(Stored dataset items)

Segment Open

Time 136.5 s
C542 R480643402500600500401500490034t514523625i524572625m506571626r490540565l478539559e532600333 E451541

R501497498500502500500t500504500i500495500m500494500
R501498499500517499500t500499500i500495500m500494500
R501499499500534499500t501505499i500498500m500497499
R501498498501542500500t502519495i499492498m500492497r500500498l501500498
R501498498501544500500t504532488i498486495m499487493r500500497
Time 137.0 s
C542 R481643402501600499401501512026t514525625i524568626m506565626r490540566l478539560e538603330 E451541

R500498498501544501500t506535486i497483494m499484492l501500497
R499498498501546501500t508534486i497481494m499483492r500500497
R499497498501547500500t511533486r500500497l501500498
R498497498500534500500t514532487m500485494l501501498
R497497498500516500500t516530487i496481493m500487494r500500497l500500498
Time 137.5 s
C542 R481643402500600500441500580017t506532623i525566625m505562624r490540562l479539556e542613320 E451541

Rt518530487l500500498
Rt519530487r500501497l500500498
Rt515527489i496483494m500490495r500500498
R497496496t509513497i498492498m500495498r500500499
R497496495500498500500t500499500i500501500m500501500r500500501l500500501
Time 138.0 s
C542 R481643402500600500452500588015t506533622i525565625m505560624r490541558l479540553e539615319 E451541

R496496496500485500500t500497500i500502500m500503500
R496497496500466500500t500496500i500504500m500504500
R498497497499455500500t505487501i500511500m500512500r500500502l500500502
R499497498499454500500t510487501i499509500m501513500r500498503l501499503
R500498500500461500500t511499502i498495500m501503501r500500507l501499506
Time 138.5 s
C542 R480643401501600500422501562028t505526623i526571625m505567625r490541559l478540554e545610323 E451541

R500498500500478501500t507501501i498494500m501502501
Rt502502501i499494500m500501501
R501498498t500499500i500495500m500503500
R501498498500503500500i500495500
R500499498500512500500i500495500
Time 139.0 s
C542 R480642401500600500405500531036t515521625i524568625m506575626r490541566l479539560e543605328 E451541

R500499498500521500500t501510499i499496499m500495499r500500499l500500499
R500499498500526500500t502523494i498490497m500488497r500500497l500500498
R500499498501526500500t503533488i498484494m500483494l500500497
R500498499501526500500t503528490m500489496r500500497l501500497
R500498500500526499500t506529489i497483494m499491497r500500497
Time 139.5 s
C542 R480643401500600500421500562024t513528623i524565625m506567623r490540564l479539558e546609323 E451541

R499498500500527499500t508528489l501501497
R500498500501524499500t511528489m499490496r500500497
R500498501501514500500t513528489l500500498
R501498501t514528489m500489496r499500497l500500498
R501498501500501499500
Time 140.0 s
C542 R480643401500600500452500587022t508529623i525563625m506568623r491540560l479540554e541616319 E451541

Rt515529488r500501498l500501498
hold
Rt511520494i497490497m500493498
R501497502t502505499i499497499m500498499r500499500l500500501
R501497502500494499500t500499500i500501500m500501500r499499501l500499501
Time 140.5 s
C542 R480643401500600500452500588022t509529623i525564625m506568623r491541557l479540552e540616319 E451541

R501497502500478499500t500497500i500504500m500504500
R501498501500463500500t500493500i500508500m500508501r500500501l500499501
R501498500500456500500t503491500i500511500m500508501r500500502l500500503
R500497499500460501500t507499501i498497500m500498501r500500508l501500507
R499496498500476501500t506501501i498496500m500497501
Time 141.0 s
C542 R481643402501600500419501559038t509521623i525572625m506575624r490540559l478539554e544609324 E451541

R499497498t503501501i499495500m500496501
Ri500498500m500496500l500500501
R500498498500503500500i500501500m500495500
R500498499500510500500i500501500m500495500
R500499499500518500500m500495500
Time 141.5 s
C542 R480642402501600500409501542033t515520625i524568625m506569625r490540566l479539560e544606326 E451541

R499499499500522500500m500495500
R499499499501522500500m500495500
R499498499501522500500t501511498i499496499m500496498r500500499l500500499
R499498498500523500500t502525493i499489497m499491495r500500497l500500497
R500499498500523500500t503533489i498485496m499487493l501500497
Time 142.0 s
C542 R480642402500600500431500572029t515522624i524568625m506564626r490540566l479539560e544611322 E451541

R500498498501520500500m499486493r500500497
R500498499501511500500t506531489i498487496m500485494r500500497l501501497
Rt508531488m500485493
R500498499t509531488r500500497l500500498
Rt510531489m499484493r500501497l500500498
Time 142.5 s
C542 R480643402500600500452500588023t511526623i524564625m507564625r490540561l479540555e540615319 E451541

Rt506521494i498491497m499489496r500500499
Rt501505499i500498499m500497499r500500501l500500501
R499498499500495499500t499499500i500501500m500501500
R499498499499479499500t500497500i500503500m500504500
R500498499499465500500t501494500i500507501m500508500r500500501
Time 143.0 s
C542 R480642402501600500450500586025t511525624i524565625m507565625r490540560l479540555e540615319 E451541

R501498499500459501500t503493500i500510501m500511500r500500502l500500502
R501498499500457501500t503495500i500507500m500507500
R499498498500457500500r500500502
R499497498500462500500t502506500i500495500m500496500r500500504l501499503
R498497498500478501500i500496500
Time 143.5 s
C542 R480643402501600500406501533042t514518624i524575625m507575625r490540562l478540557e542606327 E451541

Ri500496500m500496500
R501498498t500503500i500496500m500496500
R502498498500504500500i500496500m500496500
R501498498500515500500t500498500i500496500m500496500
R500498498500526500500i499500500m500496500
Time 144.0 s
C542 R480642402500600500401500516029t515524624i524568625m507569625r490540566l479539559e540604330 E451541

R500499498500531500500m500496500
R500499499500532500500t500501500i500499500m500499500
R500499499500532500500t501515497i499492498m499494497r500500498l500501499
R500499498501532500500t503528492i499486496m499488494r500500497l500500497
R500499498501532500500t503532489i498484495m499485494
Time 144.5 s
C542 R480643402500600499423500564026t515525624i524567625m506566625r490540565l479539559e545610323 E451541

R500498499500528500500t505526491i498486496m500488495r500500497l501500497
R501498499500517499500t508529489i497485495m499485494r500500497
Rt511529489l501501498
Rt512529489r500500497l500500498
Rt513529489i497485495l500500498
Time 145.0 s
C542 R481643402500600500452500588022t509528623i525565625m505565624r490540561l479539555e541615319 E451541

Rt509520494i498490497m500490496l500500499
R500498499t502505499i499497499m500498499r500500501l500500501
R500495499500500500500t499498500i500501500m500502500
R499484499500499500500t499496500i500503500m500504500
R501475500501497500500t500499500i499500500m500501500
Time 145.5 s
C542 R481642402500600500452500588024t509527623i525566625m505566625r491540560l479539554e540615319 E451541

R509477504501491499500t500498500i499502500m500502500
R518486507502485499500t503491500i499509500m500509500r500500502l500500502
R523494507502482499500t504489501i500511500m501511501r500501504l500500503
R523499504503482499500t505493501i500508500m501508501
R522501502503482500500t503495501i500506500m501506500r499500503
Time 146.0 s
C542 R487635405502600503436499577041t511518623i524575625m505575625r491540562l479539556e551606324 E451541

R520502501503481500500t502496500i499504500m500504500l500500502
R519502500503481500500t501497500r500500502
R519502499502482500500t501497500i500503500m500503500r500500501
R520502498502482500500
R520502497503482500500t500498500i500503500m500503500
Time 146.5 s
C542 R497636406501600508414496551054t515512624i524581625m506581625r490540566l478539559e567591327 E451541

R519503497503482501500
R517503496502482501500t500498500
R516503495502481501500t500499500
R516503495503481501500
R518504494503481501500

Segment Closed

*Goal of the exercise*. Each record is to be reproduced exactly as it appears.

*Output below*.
Time 136.5 s
C542 R480643402500600500401500490034t514523625i524572625m506571626r490540565l478539559e532600333 E451541

R501497498500502500500t500504500i500495500m500494500
R501498499500517499500t500499500i500495500m500494500
R501499499500534499500t501505499i500498500m500497499
R501498498501542500500t502519495i499492498m500492497r500500498l501500498
R501498498501544500500t504532488i498486495m499487493r500500497
Time 137.0 s
C542 R481643402501600499401501512026t514525625i524568626m506565626r490540566l478539560e538603330 E451541

R500498498501544501500t506535486i497483494m499484492l501500497
R499498498501546501500t508534486i497481494m499483492r500500497
R499497498501547500500t511533486r500500497l501500498
R498497498500534500500t514532487m500485494l501501498
R497497498500516500500t516530487i496481493m500487494r500500497l500500498
Time 137.5 s
C542 R481643402500600500441500580017t506532623i525566625m505562624r490540562l479539556e542613320 E451541

Rt518530487l500500498
Rt519530487r500501497l500500498
Rt515527489i496483494m500490495r500500498
R497496496t509513497i498492498m500495498r500500499
R497496495500498500500t500499500i500501500m500501500r500500501l500500501
Time 138.0 s
C542 R481643402500600500452500588015t506533622i525565625m505560624r490541558l479540553e539615319 E451541

R496496496500485500500t500497500i500502500m500503500
R496497496500466500500t500496500i500504500m500504500
R498497497499455500500t505487501i500511500m500512500r500500502l500500502
R499497498499454500500t510487501i499509500m501513500r500498503l501499503
R500498500500461500500t511499502i498495500m501503501r500500507l501499506
Time 138.5 s
C542 R480643401501600500422501562028t505526623i526571625m505567625r490541559l478540554e545610323 E451541

R500498500500478501500t507501501i498494500m501502501
Rt502502501i499494500m500501501
R501498498t500499500i500495500m500503500
R501498498500503500500i500495500
R500499498500512500500i500495500
Time 139.0 s
C542 R480642401500600500405500531036t515521625i524568625m506575626r490541566l479539560e543605328 E451541

R500499498500521500500t501510499i499496499m500495499r500500499l500500499
R500499498500526500500t502523494i498490497m500488497r500500497l500500498
R500499498501526500500t503533488i498484494m500483494l500500497
R500498499501526500500t503528490m500489496r500500497l501500497
R500498500500526499500t506529489i497483494m499491497r500500497
Time 139.5 s
C542 R480643401500600500421500562024t513528623i524565625m506567623r490540564l479539558e546609323 E451541

R499498500500527499500t508528489l501501497
R500498500501524499500t511528489m499490496r500500497
R500498501501514500500t513528489l500500498
R501498501t514528489m500489496r499500497l500500498
R501498501500501499500
Time 140.0 s
C542 R480643401500600500452500587022t508529623i525563625m506568623r491540560l479540554e541616319 E451541

Rt515529488r500501498l500501498
hold
Rt511520494i497490497m500493498
R501497502t502505499i499497499m500498499r500499500l500500501
R501497502500494499500t500499500i500501500m500501500r499499501l500499501
Time 140.5 s
C542 R480643401500600500452500588022t509529623i525564625m506568623r491541557l479540552e540616319 E451541

R501497502500478499500t500497500i500504500m500504500
R501498501500463500500t500493500i500508500m500508501r500500501l500499501
R501498500500456500500t503491500i500511500m500508501r500500502l500500503
R500497499500460501500t507499501i498497500m500498501r500500508l501500507
R499496498500476501500t506501501i498496500m500497501
Time 141.0 s
C542 R481643402501600500419501559038t509521623i525572625m506575624r490540559l478539554e544609324 E451541

R499497498t503501501i499495500m500496501
Ri500498500m500496500l500500501
R500498498500503500500i500501500m500495500
R500498499500510500500i500501500m500495500
R500499499500518500500m500495500
Time 141.5 s
C542 R480642402501600500409501542033t515520625i524568625m506569625r490540566l479539560e544606326 E451541

R499499499500522500500m500495500
R499499499501522500500m500495500
R499498499501522500500t501511498i499496499m500496498r500500499l500500499
R499498498500523500500t502525493i499489497m499491495r500500497l500500497
R500499498500523500500t503533489i498485496m499487493l501500497
Time 142.0 s
C542 R480642402500600500431500572029t515522624i524568625m506564626r490540566l479539560e544611322 E451541

R500498498501520500500m499486493r500500497
R500498499501511500500t506531489i498487496m500485494r500500497l501501497
Rt508531488m500485493
R500498499t509531488r500500497l500500498
Rt510531489m499484493r500501497l500500498
Time 142.5 s
C542 R480643402500600500452500588023t511526623i524564625m507564625r490540561l479540555e540615319 E451541

Rt506521494i498491497m499489496r500500499
Rt501505499i500498499m500497499r500500501l500500501
R499498499500495499500t499499500i500501500m500501500
R499498499499479499500t500497500i500503500m500504500
R500498499499465500500t501494500i500507501m500508500r500500501
Time 143.0 s
C542 R480642402501600500450500586025t511525624i524565625m507565625r490540560l479540555e540615319 E451541

R501498499500459501500t503493500i500510501m500511500r500500502l500500502
R501498499500457501500t503495500i500507500m500507500
R499498498500457500500r500500502
R499497498500462500500t502506500i500495500m500496500r500500504l501499503
R498497498500478501500i500496500
Time 143.5 s
C542 R480643402501600500406501533042t514518624i524575625m507575625r490540562l478540557e542606327 E451541

Ri500496500m500496500
R501498498t500503500i500496500m500496500
R502498498500504500500i500496500m500496500
R501498498500515500500t500498500i500496500m500496500
R500498498500526500500i499500500m500496500
Time 144.0 s
C542 R480642402500600500401500516029t515524624i524568625m507569625r490540566l479539559e540604330 E451541

R500499498500531500500m500496500
R500499499500532500500t500501500i500499500m500499500
R500499499500532500500t501515497i499492498m499494497r500500498l500501499
R500499498501532500500t503528492i499486496m499488494r500500497l500500497
R500499498501532500500t503532489i498484495m499485494
Time 144.5 s
C542 R480643402500600499423500564026t515525624i524567625m506566625r490540565l479539559e545610323 E451541

R500498499500528500500t505526491i498486496m500488495r500500497l501500497
R501498499500517499500t508529489i497485495m499485494r500500497
Rt511529489l501501498
Rt512529489r500500497l500500498
Rt513529489i497485495l500500498
Time 145.0 s
C542 R481643402500600500452500588022t509528623i525565625m505565624r490540561l479539555e541615319 E451541

Rt509520494i498490497m500490496l500500499
R500498499t502505499i499497499m500498499r500500501l500500501
R500495499500500500500t499498500i500501500m500502500
R499484499500499500500t499496500i500503500m500504500
R501475500501497500500t500499500i499500500m500501500
Time 145.5 s
C542 R481642402500600500452500588024t509527623i525566625m505566625r491540560l479539554e540615319 E451541

R509477504501491499500t500498500i499502500m500502500
R518486507502485499500t503491500i499509500m500509500r500500502l500500502
R523494507502482499500t504489501i500511500m501511501r500501504l500500503
R523499504503482499500t505493501i500508500m501508501
R522501502503482500500t503495501i500506500m501506500r499500503
Time 146.0 s
C542 R487635405502600503436499577041t511518623i524575625m505575625r491540562l479539556e551606324 E451541

R520502501503481500500t502496500i499504500m500504500l500500502
R519502500503481500500t501497500r500500502
R519502499502482500500t501497500i500503500m500503500r500500501
R520502498502482500500
R520502497503482500500t500498500i500503500m500503500
Time 146.5 s
C542 R497636406501600508414496551054t515512624i524581625m506581625r490540566l478539559e567591327 E451541

R519503497503482501500
R517503496502482501500t500498500
R516503495502481501500t500499500
R516503495503481501500
R518504494503481501500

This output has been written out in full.